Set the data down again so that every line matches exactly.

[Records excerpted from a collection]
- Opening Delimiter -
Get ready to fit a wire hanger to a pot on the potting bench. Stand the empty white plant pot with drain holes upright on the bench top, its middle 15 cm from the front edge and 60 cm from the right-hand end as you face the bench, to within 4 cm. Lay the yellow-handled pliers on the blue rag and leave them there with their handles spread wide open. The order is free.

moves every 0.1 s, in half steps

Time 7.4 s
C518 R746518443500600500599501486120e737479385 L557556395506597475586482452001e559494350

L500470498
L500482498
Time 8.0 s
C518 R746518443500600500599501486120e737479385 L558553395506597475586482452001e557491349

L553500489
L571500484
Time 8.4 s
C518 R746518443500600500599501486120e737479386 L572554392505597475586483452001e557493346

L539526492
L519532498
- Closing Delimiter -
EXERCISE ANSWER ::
Get ready to fit a wire hanger to a pot on the potting bench. Stand the empty white plant pot with drain holes upright on the bench top, its middle 15 cm from the front edge and 60 cm from the right-hand end as you face the bench, to within 4 cm. Lay the yellow-handled pliers on the blue rag and leave them there with their handles spread wide open. The order is free.

moves every 0.1 s, in half steps

Time 7.4 s
C518 R746518443500600500599501486120e737479385 L557556395506597475586482452001e559494350

L500470498
L500482498
Time 8.0 s
C518 R746518443500600500599501486120e737479385 L558553395506597475586482452001e557491349

L553500489
L571500484
Time 8.4 s
C518 R746518443500600500599501486120e737479386 L572554392505597475586483452001e557493346

L539526492
L519532498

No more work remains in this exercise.